Most doctors, she notes, rely on standards set by the CDC and the Infectious Disease Society. "But information coming from these groups is in contradiction to people's experience of the disease."
Physicians trained by the International Lyme and Associated Disease Society believe the Lyme infection can remain in the body indefinitely, eventually erupting into a wide range of debilitating and painful symptoms. They say that their "chronic Lyme" patients are responding to long-term antibiotics and other therapies and that many regain full health.
The Infectious Disease Society, meanwhile, says such symptoms are due to damage caused by the infection before it was treated. They call this "post-Lyme syndrome," an untreatable non-illness, not covered by most health insurance providers.
Tom Easton, a Madison small business owner, thinks he may have had the characteristic rash associated with Lyme disease seven years ago, when he was trying to get treated for a raging fever and headaches that developed after a family vacation near Spooner.
At the time, Easton didn't know much about Lyme. He didn't mention the red splotch to doctors, and no one asked. His test results were inconclusive. After two weeks on doxycycline, his fever subsided, but extreme fatigue and joint pain set in and continued for years.
"I slept a lot and still felt exhausted," says Easton. "Drinking green tea helped me get through the day."
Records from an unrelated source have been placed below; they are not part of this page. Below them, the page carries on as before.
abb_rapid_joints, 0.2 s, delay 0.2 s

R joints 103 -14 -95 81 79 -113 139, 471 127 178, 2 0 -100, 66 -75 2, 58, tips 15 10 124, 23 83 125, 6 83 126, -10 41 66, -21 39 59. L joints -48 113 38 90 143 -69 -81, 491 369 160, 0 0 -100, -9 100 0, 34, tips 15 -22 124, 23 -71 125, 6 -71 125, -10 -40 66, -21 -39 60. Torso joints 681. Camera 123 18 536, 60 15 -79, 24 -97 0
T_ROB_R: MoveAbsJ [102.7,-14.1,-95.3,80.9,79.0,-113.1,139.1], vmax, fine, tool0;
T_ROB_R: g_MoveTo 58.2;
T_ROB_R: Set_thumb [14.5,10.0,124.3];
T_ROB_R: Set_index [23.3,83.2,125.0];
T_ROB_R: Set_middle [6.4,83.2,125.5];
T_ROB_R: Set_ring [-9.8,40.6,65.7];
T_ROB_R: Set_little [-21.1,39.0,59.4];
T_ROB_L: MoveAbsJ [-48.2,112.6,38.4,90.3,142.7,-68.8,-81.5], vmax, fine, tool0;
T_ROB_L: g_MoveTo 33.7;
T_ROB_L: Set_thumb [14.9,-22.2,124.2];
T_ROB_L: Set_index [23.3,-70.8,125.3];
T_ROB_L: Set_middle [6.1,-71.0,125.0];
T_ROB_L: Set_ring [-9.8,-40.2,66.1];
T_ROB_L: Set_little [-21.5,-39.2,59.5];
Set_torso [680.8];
One year later, Easton tested again, and it was positive. He says an infectious disease doctor told him that he had already been treated adequately. "He told me to get off the tea and have a better attitude, says Easton. "He said I had post-Lyme syndrome, and if I wanted to know what it was I could Google it."
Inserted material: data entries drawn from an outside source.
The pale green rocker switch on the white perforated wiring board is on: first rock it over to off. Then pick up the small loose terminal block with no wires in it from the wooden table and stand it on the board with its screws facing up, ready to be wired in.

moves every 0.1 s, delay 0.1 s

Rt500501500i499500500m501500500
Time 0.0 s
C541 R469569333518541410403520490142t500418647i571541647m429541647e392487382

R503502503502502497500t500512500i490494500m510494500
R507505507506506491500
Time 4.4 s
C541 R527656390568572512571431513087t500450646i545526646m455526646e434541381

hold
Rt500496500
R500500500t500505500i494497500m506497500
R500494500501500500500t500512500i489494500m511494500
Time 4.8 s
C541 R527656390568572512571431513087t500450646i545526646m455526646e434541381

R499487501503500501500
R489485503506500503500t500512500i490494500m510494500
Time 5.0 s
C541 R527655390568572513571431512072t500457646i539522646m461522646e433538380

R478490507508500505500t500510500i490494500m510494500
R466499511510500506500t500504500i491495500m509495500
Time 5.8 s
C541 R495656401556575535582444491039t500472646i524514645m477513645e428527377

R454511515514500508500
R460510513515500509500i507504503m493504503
Easton did Google Lyme. Eventually he linked up with an online support group that included Madison-area residents. There he learned about the International Lyme and Associated Diseases Society, and contacted one of its "Lyme-literate" doctors.
"There's still at least one week out of each month when I don't do well, he says. "It's a roller coaster that's gradually getting better."
This summer Kim also found a doctor though the Lyme society, one who "was okay that I treated myself. He said, 'You did what you had to do.'" Now this doctor is monitoring her further recovery.
"Lately," says Kim, "I'm feeling better. The feeling in my face has returned, my eyes are not blurry, and the cognitive issues are gone. I still get a low-level buzzing, but now it's more like background noise. I feel like I'm getting my life back."
Film tells the tale
Under Our Skin, an award-winning new documentary, makes its Madison debut at Sundance Cinemas from Oct. 9 to 15. The film focuses on the Lyme controversy through stories of those affected by the disease. Lyme advocates from around Wisconsin will lead discussions following the 7 pm screening on Oct. 9 and the 4:30 pm screening on Oct. 10.